Proceedings of the 1st Workshop on Software Distributed Shared Memory (WSSM-99)
Rhodes, Greece, June 1999
Traditional software Distributed Shared Memory (DSM) Systems rely on the virtual memory management mechanisms to detect accesses to shared memory locations and maintain their consistency. This is achieved through the segmentation violation signal (segv) and an associated segv handler. While the steps taken by the segv handler themselves are unavoidable, the involvement of the OS (kernel) and the associated overhead which is significant, can be avoided by careful compile time analysis and code instrumentation.
In this paper, we propose the implementation of CASDSM, a Compiler Assisted Software support approach. In the CAS-DSM implementation, the page fault overhead is avoided by instrumenting the application code at the source level. The overhead caused by the execution of the instrumented code is reduced through aggressive compile time optimizations. We used SUIF, a public domain compiler tool, to implement compile time analysis, instrumentation and optimizations.
In our implementation, the CAS-DSM, we rely on the linear array index analysis for detecting shared memory accesses that could potentially raise a segv. To improve the performance of our approach, instead of introducing the consistency check code immediately before the shared access, as we do in our basic implementation, we aggregate all the inserted code, one for each shared access in a loop, and hoist them above the loop. This aggregation and hoisting of the inserted code can be extended to outer loops as well. Taking an aggressive approach, we also propose to discard some of the inserted code, using a simple heuristic. To study the effect of inter-procedural analysis and optimizations in CAS-DSM, we inlined functions manually, and performed constant propagation.
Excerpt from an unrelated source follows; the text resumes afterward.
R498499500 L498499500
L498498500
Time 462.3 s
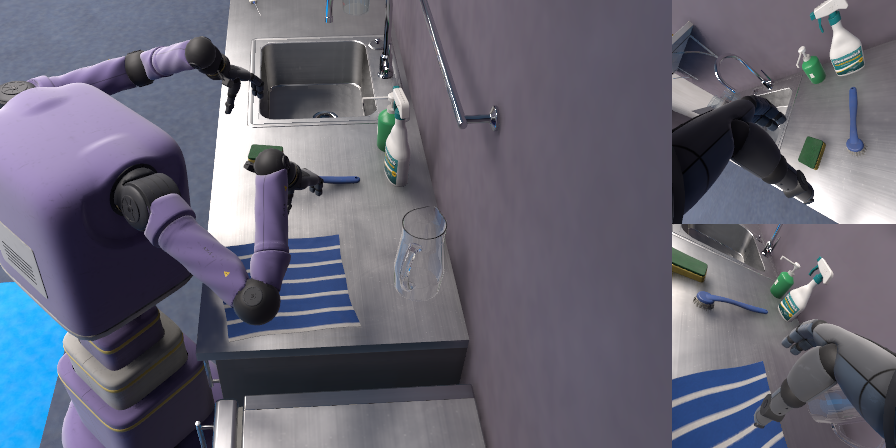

We modified CVM, a publicly available software DSM to support the instrumentation inserted by the compiler. Detailed performance evaluation of CAS-DSM is reported using the Splash/Splash2 parallel application benchmarks. The benchmarks were run on an IBM-SP2, a distributed memory machine, for different number of proces sors ranging from 1 to 8. Our method achieves a performance improvement of 10% to 15% for most of the applications compared to the original CVM implementation.